Onda evolutiva de la tormenta

Onda evolutiva de la tormenta:

La onda de la tormenta, al ser la séptima onda, evolutivamente se va a situar en la séptima fila, donde está la MANO.Cuando comparamos el propósito de esta onda, tormenta 1, que está en la cuadrícula 79 en el Tzolkin tipo, con el kin que aparece en esa misma posición (cuadrícula 79) en el Tzolkin de las ondas, encontramos en ese lugar el ESPEJO 4 de la onda del águila.
Esto significa que la transformación es evolutiva cuando se hace desde la ley del amor o in lak’ech. Cuando miras la realidad, cualquier cosa que te suceda desde los ojos del amor, produce un momento evolutivo.
El propósito de la tormenta 1 es evolutivo asociado a la ley del amor del espejo actuando desde la visión del águila. Claro, la visión amorosa del águila es incompatible con una mirada desde el miedo, desde el juicio o desde el beneficio propio como forma de huir del miedo. De modo que hay una forma de mirar en el propósito de la tormenta que es evolutiva.

A su vez, el kin tormenta 1 se va a posicionar sobre el kin 7 para dar inicio en el Tzolkin de las ondas a la horizontal 7, que contiene a la tormenta como onda. Esto nos va a dar el otro valor evolutivo de las grandes transformaciones que expresa la tormenta, y es lo que representa la MANO 7, que es la forma en que es canalizado, tono 7, el propósito de la onda que es el dragón, o sea la solidaridad.
Lo que hace evolutiva la capacidad de producir grandes transformaciones es ser mirada con los ojos de la ley del amor, o sea del “tú eres otro yo”, y canalizar la solidaridad expresada por el dragón, que es ni más ni menos “luz cumpliendo una misión”.
Cuando actúas solidariamente para que la luz pueda cumplir su misión, produces instantáneamente transformaciones evolutivas, por lo que estás en la tormenta.

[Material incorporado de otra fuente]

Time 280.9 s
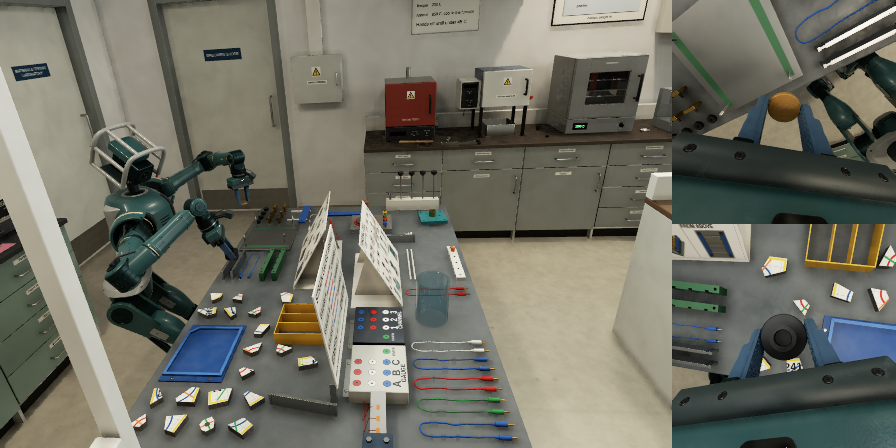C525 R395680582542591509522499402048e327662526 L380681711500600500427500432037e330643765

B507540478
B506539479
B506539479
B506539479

La mano 7 nos permite encontrar aún un acceso evolutivo. Sabemos que la mano es el venado azul, que también colabora activamente con la ley del amor a través del reconocimiento de las faltas contra el amor, ya que solo pueden caminar por la sierra madre –gracias caminantes de la sierra madre, gracias humildes maestros del venado azul, gracias, perdón y bendiciones- aquellos que han reconocido su abuso sobre el otro, o sea su falta de amor en hechos concretos y no como un bla bla bla más. Ese reconocimiento es iluminativo. Gracias pacíficos maestros de lo sagrado.
En la onda de la tormenta encontramos esas dos grandes ayudas para reconocer qué es evolutivo.

EVOLUTIVOS DEL MONO 13:
En el nivel transcendente, la onda nos va a llevar hasta el mono, el nuevo nacimiento, ya que la tormenta termina en el mono 13, que es justo una de esas filas que hemos encontrado como resonantes, es decir, capaces de producir un nuevo nacimiento.
La resonancia es una repetición del sonido, que se hace como sinónimo de la vida; es una renovación de la vida y de eso es de lo que habla el nuevo nacimiento.

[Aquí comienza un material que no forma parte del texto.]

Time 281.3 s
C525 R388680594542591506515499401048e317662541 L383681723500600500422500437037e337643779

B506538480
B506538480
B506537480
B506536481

Los evolutivos del mono 13 son la MANO 13, donde vemos que la actitud presente en la mano y su traducción en los contenidos del venado azul van a ser transcendentes, y el ÁGUILA 5, justamente la visión que antes aparecía asociada al espejo.
El águila 5 da fuerza al mono 1 en la columna resonante.

De esta manera encontramos que tanto el propósito como la transcendencia de esta onda están asociadas al nuevo nacimiento, cuando se les deja participar a los contenidos del venado azul, o sea de la mano, y a la visión amorosa del águila y del espejo.